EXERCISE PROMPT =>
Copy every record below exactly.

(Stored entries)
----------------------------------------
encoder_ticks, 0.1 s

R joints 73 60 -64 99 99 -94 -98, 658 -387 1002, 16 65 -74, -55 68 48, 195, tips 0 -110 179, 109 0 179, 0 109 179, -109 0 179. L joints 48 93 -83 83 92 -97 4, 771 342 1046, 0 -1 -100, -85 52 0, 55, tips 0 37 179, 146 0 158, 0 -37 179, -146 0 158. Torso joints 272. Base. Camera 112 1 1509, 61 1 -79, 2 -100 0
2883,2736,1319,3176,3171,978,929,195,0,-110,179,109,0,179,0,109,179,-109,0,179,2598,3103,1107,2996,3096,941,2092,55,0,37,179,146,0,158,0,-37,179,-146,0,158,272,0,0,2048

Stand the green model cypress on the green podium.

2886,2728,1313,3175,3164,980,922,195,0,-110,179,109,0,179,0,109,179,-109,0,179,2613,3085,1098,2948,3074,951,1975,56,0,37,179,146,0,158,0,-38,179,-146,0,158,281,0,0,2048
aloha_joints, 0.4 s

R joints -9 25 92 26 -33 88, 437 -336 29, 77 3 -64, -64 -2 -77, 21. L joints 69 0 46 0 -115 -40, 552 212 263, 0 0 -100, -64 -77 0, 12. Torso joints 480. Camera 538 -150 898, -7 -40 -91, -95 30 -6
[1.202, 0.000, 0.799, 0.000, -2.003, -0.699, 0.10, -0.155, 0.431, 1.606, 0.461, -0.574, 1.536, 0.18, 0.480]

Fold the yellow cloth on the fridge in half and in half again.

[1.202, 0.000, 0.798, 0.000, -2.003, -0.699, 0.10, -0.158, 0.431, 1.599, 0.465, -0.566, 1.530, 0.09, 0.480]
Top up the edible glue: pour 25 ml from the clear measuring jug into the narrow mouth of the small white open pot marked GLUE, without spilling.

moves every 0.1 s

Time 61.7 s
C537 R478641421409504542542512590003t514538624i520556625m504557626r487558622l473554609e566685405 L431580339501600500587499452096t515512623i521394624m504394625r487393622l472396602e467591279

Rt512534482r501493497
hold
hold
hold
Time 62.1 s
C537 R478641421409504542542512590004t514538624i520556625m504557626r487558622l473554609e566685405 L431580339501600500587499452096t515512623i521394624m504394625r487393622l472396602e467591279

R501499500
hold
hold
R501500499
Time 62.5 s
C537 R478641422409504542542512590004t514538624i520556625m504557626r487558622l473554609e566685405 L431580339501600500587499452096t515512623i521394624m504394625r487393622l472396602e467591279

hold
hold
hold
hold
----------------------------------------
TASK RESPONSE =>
encoder_ticks, 0.1 s

R joints 73 60 -64 99 99 -94 -98, 658 -387 1002, 16 65 -74, -55 68 48, 195, tips 0 -110 179, 109 0 179, 0 109 179, -109 0 179. L joints 48 93 -83 83 92 -97 4, 771 342 1046, 0 -1 -100, -85 52 0, 55, tips 0 37 179, 146 0 158, 0 -37 179, -146 0 158. Torso joints 272. Base. Camera 112 1 1509, 61 1 -79, 2 -100 0
2883,2736,1319,3176,3171,978,929,195,0,-110,179,109,0,179,0,109,179,-109,0,179,2598,3103,1107,2996,3096,941,2092,55,0,37,179,146,0,158,0,-37,179,-146,0,158,272,0,0,2048

Stand the green model cypress on the green podium.

2886,2728,1313,3175,3164,980,922,195,0,-110,179,109,0,179,0,109,179,-109,0,179,2613,3085,1098,2948,3074,951,1975,56,0,37,179,146,0,158,0,-38,179,-146,0,158,281,0,0,2048
aloha_joints, 0.4 s

R joints -9 25 92 26 -33 88, 437 -336 29, 77 3 -64, -64 -2 -77, 21. L joints 69 0 46 0 -115 -40, 552 212 263, 0 0 -100, -64 -77 0, 12. Torso joints 480. Camera 538 -150 898, -7 -40 -91, -95 30 -6
[1.202, 0.000, 0.799, 0.000, -2.003, -0.699, 0.10, -0.155, 0.431, 1.606, 0.461, -0.574, 1.536, 0.18, 0.480]

Fold the yellow cloth on the fridge in half and in half again.

[1.202, 0.000, 0.798, 0.000, -2.003, -0.699, 0.10, -0.158, 0.431, 1.599, 0.465, -0.566, 1.530, 0.09, 0.480]
Top up the edible glue: pour 25 ml from the clear measuring jug into the narrow mouth of the small white open pot marked GLUE, without spilling.

moves every 0.1 s

Time 61.7 s
C537 R478641421409504542542512590003t514538624i520556625m504557626r487558622l473554609e566685405 L431580339501600500587499452096t515512623i521394624m504394625r487393622l472396602e467591279

Rt512534482r501493497
hold
hold
hold
Time 62.1 s
C537 R478641421409504542542512590004t514538624i520556625m504557626r487558622l473554609e566685405 L431580339501600500587499452096t515512623i521394624m504394625r487393622l472396602e467591279

R501499500
hold
hold
R501500499
Time 62.5 s
C537 R478641422409504542542512590004t514538624i520556625m504557626r487558622l473554609e566685405 L431580339501600500587499452096t515512623i521394624m504394625r487393622l472396602e467591279

hold
hold
hold
hold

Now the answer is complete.